2 回答
Do you intend to forbid just the unrestricted recursion (fix) in the SMu case of convL, or also the structural recursion in the SArrow case?
I don’t think this has a solution without structural recursion on STerm, because then we would have to be productive even on an infinite STerm such as:
foldr (\n -> SMu ("x" ++ show n)) undefined [0..] -- μα. μβ. μγ. μδ. …
To do this with structural recursion on STerm, it seems the trick is to store Either Term (D Term) in the context. When we pass through an Arrow and produce a D, we can convert all the Rights to Lefts.

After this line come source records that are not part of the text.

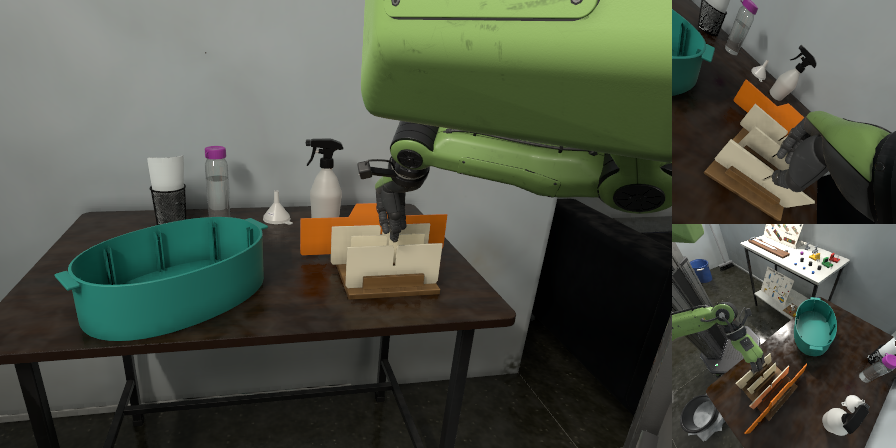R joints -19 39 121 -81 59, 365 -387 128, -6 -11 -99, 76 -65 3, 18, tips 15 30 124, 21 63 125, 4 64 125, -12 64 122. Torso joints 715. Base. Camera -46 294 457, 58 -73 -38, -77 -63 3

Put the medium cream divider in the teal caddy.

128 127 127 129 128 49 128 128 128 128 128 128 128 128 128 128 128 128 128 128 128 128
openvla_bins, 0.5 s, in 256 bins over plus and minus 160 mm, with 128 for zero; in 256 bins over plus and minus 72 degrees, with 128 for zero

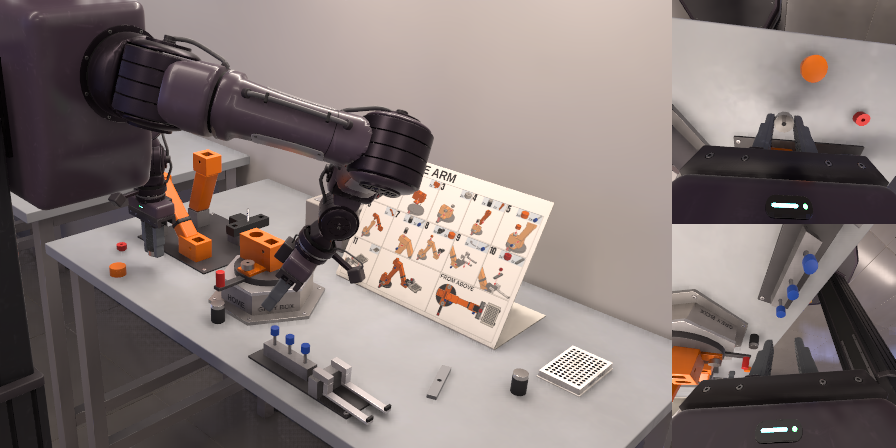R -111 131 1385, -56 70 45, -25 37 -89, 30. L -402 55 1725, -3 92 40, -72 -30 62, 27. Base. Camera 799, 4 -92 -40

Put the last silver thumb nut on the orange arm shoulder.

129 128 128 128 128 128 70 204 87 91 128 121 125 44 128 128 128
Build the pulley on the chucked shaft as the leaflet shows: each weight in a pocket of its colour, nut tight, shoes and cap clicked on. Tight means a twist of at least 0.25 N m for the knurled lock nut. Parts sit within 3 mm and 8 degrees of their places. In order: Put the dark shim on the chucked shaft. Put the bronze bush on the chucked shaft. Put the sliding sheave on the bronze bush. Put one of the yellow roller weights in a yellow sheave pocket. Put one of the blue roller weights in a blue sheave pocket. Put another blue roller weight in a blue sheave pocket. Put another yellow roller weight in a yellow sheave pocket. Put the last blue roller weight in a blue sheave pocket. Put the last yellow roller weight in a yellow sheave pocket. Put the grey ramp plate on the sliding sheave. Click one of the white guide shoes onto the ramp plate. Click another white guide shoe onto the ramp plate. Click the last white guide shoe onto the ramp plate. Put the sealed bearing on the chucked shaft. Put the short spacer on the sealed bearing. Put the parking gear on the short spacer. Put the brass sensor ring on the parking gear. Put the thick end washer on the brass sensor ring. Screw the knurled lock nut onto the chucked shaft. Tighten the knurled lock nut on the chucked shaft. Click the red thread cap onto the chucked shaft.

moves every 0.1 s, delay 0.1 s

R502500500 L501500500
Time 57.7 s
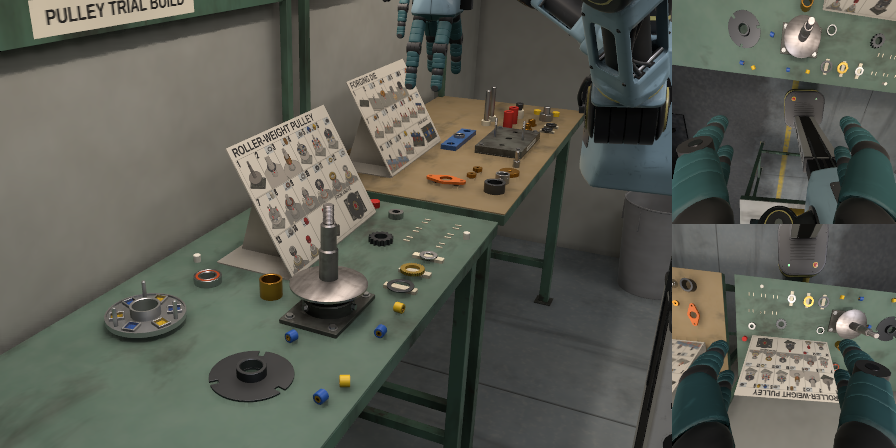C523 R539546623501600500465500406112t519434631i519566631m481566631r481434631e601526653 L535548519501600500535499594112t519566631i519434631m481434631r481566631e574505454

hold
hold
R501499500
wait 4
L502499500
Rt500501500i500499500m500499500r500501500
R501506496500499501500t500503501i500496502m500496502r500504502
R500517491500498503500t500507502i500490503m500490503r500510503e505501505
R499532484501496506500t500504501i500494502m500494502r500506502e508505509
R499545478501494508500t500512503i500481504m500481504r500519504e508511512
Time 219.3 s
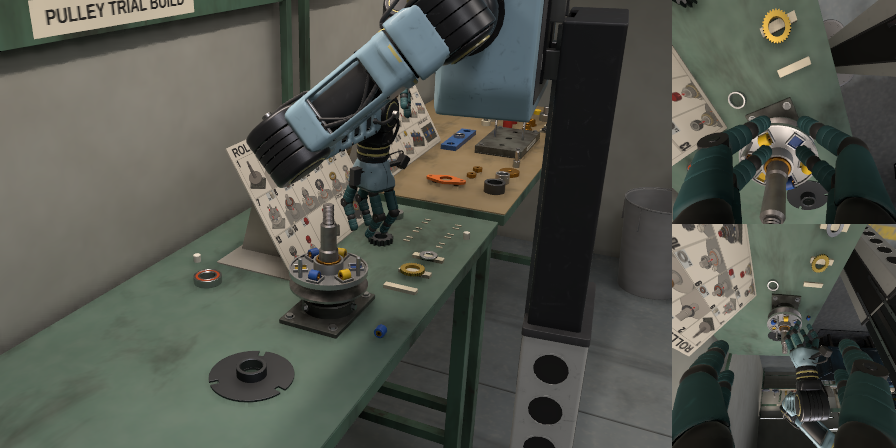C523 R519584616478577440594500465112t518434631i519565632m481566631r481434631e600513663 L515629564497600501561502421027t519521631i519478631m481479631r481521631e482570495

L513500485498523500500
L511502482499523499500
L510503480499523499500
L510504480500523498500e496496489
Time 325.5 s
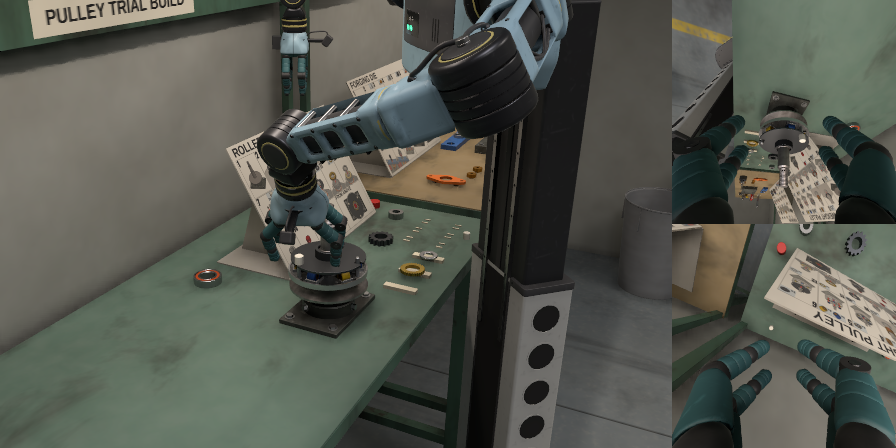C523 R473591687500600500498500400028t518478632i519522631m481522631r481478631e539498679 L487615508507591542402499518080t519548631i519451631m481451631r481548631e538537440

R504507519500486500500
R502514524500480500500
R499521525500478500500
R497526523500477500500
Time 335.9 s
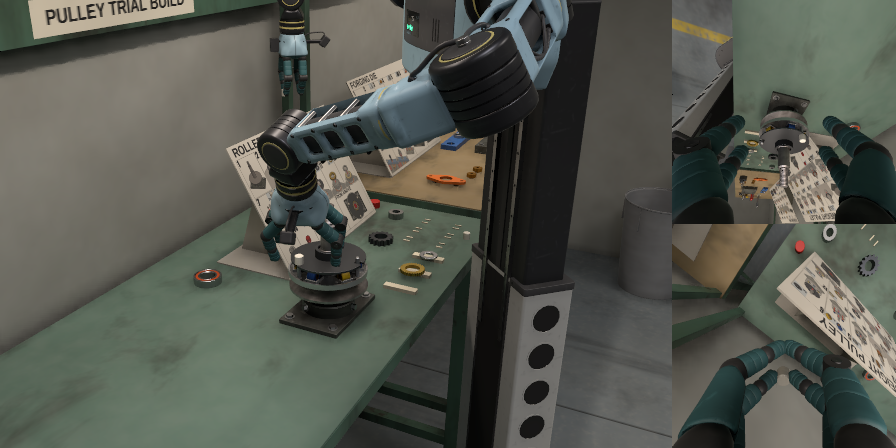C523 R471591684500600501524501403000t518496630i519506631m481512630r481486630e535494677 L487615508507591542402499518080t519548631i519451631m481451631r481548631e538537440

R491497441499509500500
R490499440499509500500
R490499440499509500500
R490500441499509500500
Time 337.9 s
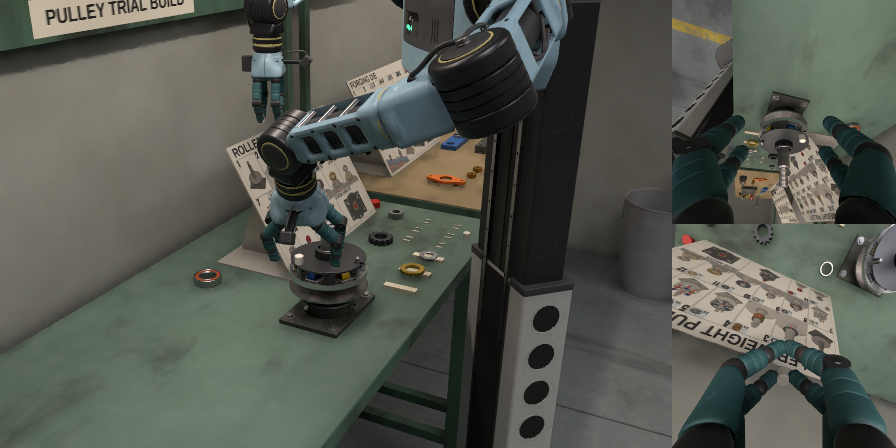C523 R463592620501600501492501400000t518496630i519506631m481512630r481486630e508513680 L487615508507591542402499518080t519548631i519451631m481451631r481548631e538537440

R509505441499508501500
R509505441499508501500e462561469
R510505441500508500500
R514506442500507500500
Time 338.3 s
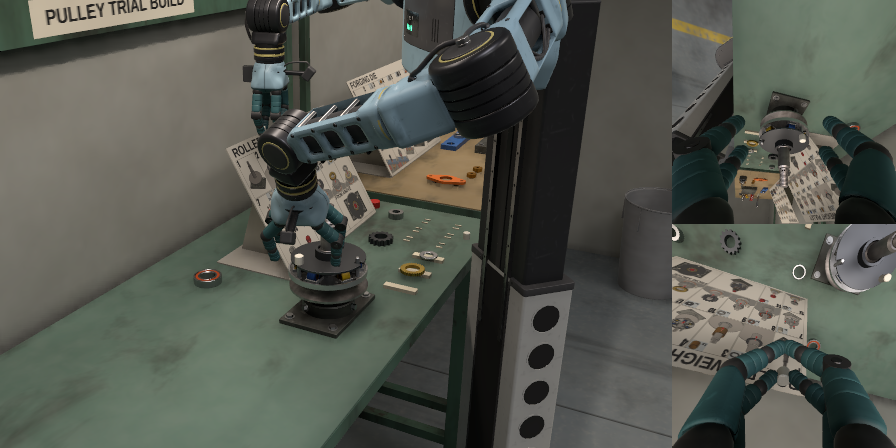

type Ctx = [(Var, Either Term (D Term))]
dCtx :: Ctx -> D Ctx
dCtx = traverse (traverse (fmap Left . either pure id))
conv :: STerm -> Ctx -> Term
conv STop _ = Top
conv SBottom _ = Bottom
conv (SArrow t1 t2) ctx = Arrow (fmap (conv t1) (dCtx ctx)) (fmap (conv t2) (dCtx ctx))

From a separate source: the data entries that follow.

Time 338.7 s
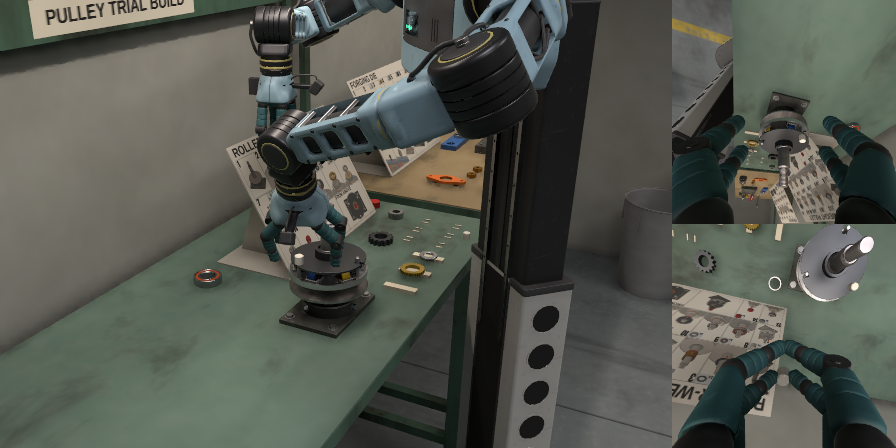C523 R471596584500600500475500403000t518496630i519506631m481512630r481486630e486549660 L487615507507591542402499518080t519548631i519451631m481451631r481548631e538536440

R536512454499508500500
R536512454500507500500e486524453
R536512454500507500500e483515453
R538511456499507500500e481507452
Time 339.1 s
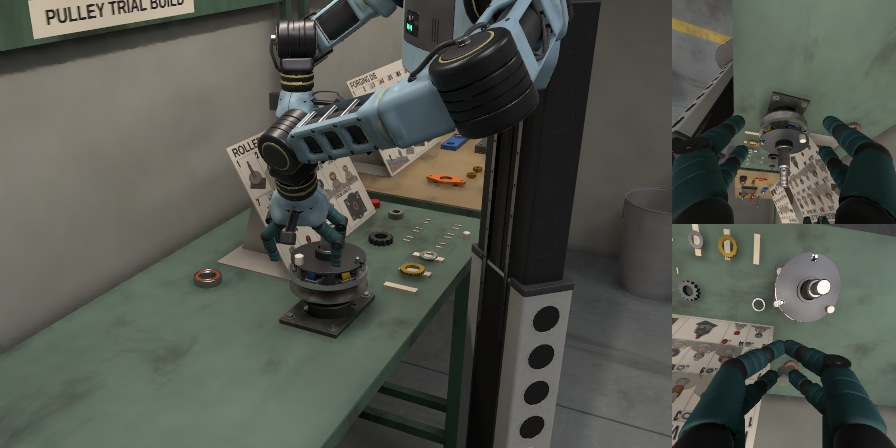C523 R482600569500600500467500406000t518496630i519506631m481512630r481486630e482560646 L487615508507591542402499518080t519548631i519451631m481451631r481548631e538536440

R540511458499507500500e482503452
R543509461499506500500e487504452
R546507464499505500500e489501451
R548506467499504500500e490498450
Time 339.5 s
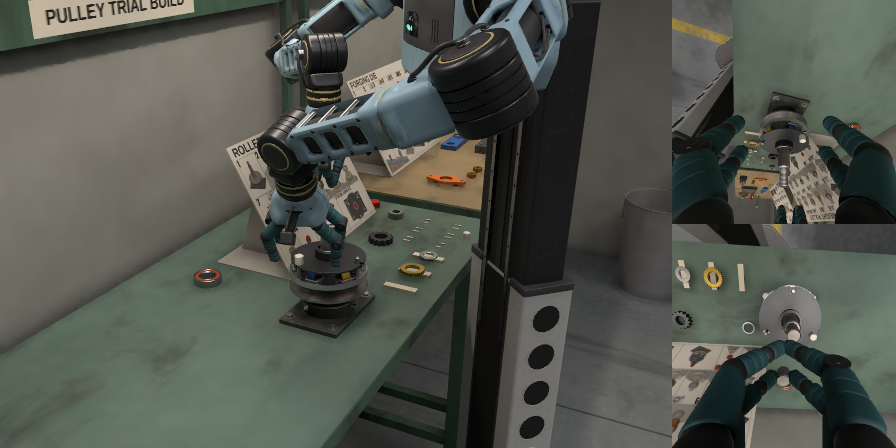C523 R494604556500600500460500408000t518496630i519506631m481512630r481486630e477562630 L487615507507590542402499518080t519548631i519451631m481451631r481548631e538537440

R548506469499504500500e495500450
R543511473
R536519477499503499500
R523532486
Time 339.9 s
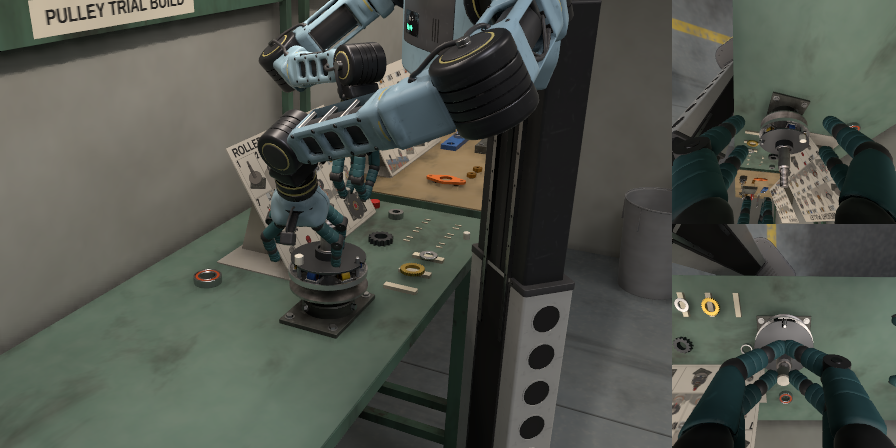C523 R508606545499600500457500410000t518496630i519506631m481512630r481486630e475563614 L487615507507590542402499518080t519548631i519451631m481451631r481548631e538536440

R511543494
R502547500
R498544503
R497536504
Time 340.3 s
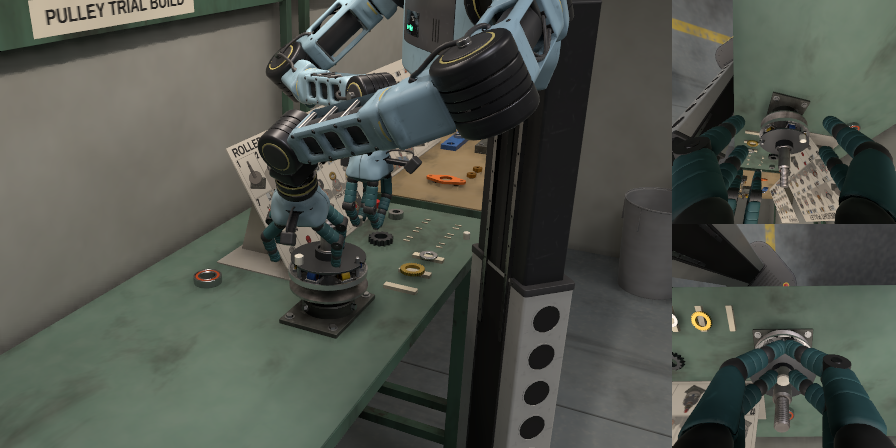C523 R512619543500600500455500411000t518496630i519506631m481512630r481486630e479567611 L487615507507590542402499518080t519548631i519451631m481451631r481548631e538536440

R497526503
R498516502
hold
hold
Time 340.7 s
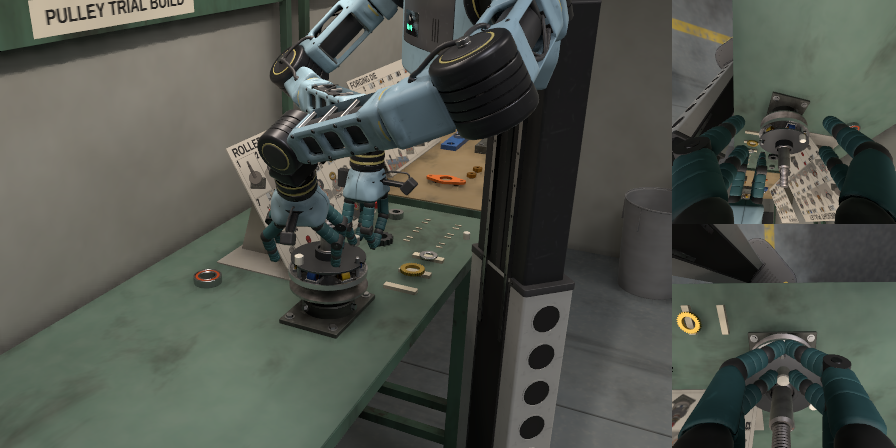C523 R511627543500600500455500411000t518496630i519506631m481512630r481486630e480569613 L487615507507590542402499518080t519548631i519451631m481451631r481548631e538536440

conv (SVar v) ctx = case lookup v ctx of
Nothing -> error "unbound variable"
Just (Left t) -> t
Just (Right _) -> Bottom
conv (SMu v t) ctx = fixD (\dr -> conv t ((v, Right dr) : ctx))
My intuition is that the context should contain only delayed terms. That way, conv ctx (SMu "x" t) will be equivalent to fixD (\d -> conv ((x,r):ctx) t), as in the original convL.
If this is the case, then you need a general way to include delayed terms in your data structure, instead of just allowing them in arrows:
data Term = Arrow Term Term
| Bottom
| Top
| Next (D Term)
A first attempt at conv gives us:
conv :: [(Var, D Term)] -> STerm -> Term
conv _ STop = Top
conv _ SBottom = SBottom
conv ctx (SArrow t1 t2) = Arrow (conv ctx t1) (conv ctx t2)
conv ctx (SVar v)
| Just l <- lookup v ctx = Next l
| otherwise = error "unbound variable"
conv ctx (SMu v t) = fixD (\r -> conv ((x,r):ctx) t)
However, this uses unguarded recursive calls to conv. If you want to avoid that, you can wrap all the fixD recursive calls in a Next.
conv :: [(Var, D Term)] -> STerm -> Term
conv = fixD step where
step _ _ STop = Top
step _ _ SBottom = Bottom
step d ctx (SArrow t1 t2) = Arrow (Next $ d <*> pure ctx <*> pure t1)
(Next $ d <*> pure ctx <*> pure t2)
step d ctx (SVar v)
| Just l <- lookup v ctx = Next l
| otherwise = error "unbound variable"
step d ctx (SMu v t) = fixD (\r ->
Next $ d <*> pure ((x,r):ctx) <*> pure t)
I'm not sure if this is exactly what you are looking for, because conv [] SMu "x" (SArrow SBottom (SMu "y" (SVar "x"))) does still have bottoms in the resulting structure. What is the type you want to get out?